In 1992, I was twenty-two, hard bitten before my years, and entitled to a cynicism which I didn’t rightfully earn. I looked toward an uncertain future and a horizon that scrolled further away as I came near. Will I be famous before thirty? Am I the one who will change the world? How can I get that dark haired hippie chick in the Phish t-shirt and hemp ankle bracelet’s phone number?
There was one truth about dating in the 90’s—a young man with long, straight hair had twice the chance of getting laid than a guy who did not. A friend of mine with long, chestnut hair would approach his inevitable conquest, smile, throw his hair back and leave the bar with her while I was still ordering drinks.
Until he cut his hair short after an argument with his father. Then he looked like a carnival tilt-a-whirl operator who cleaned up for a court date.
I too had long hair. Hair that radiated in uneven patches like blackened cotton candy. Florida’s open air sauna puffed out my do, and split ends made it fray even more. My hair was long not because I wanted patchouli-scented girls to look my way. My hair was long because I was a true rebel.
I may have been on academic suspension from community college, but it was because my genius couldn’t be quantified by a grade point.
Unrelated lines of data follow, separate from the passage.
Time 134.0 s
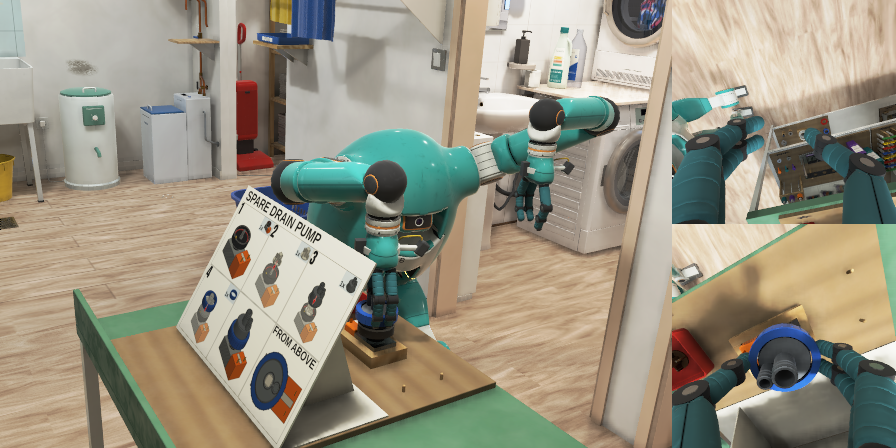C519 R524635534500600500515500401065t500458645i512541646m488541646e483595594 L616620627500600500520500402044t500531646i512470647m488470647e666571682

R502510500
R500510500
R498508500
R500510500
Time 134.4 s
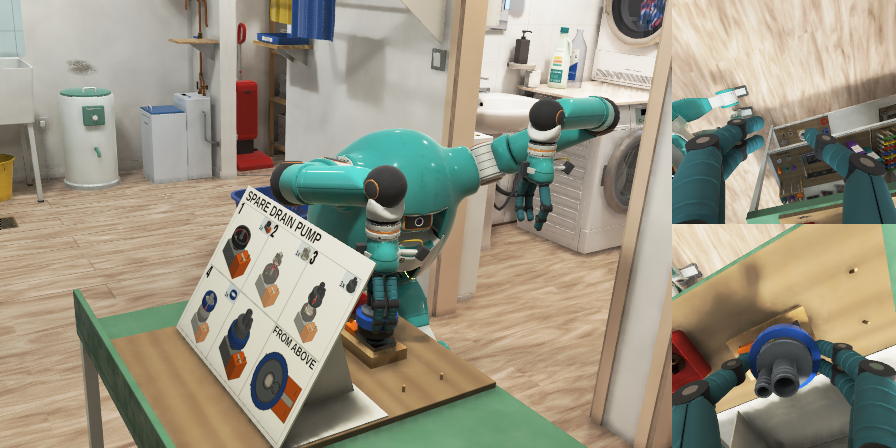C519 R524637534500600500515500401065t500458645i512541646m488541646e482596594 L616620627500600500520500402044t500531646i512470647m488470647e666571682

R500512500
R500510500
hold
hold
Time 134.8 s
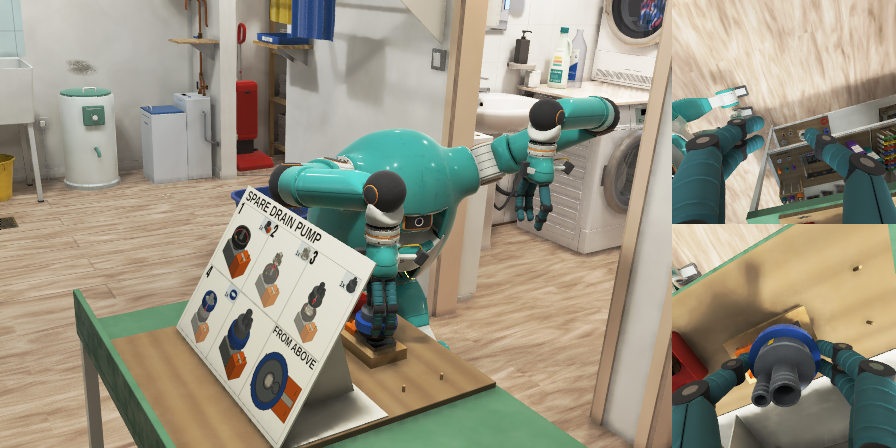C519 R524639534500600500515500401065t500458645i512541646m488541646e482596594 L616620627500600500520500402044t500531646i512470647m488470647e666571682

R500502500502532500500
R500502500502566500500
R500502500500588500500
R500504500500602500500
My interest in a class couldn’t be graded on how often I showed up—I was Gen X, the undecided major in the school of life.
Even at my job sacking groceries at Albertsons , the shoppers were ignorant of the threat I posed to their canned and processed reality. Of course I didn’t follow the training video’s advice on how to properly bag groceries. Cold with cold, hot with hot? I desegregated food and packaged it according to themes and yet unheard of concepts.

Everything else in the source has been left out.